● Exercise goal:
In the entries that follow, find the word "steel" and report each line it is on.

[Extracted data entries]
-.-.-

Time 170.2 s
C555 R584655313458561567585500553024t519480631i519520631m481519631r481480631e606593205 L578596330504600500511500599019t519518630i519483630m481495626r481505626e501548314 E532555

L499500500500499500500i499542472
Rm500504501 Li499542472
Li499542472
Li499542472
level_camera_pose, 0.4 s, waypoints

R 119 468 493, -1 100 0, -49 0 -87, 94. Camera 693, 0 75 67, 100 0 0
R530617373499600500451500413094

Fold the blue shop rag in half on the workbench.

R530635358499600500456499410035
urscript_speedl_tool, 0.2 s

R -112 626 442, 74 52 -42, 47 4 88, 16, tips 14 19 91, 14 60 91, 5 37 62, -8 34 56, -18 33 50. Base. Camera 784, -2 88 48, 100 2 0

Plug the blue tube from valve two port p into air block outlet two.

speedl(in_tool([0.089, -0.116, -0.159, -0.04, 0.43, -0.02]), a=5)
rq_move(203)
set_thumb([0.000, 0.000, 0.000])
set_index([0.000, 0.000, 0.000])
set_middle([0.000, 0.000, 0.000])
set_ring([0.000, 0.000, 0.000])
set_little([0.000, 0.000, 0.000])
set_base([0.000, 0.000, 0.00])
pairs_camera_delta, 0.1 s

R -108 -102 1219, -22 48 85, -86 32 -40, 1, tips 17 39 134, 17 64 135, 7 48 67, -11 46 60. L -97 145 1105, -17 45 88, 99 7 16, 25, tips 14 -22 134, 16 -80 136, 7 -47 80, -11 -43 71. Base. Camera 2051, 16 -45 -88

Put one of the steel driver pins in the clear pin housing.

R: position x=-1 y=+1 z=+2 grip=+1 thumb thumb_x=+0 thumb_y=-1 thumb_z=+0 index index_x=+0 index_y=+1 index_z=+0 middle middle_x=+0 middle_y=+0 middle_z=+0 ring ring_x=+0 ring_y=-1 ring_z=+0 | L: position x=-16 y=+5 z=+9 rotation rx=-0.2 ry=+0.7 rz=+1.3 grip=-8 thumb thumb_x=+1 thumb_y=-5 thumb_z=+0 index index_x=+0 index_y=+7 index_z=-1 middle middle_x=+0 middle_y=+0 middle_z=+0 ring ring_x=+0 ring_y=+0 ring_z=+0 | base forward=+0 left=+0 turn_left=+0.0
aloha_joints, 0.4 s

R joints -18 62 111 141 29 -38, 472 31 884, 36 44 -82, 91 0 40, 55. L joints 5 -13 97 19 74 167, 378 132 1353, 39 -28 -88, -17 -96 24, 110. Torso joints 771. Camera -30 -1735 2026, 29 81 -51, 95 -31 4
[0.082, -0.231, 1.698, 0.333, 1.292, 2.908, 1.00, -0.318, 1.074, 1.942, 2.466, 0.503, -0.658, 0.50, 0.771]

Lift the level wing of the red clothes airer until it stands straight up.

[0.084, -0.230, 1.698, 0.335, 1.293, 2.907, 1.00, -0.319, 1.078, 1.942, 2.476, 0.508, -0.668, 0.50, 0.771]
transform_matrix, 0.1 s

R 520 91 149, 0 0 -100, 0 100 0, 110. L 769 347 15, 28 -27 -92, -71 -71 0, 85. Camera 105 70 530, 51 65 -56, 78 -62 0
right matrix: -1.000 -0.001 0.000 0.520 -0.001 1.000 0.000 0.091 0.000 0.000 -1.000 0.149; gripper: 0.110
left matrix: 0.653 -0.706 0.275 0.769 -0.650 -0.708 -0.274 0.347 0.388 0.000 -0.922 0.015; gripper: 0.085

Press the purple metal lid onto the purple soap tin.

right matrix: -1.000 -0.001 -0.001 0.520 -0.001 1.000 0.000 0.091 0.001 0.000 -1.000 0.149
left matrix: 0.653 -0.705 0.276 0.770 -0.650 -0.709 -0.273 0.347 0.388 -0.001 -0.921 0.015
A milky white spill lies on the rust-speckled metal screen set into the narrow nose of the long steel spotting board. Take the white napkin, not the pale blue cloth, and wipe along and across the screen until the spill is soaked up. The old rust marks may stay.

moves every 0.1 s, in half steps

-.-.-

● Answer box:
Put one of the steel driver pins in the clear pin housing.
A milky white spill lies on the rust-speckled metal screen set into the narrow nose of the long steel spotting board. Take the white napkin, not the pale blue cloth, and wipe along and across the screen until the spill is soaked up. The old rust marks may stay.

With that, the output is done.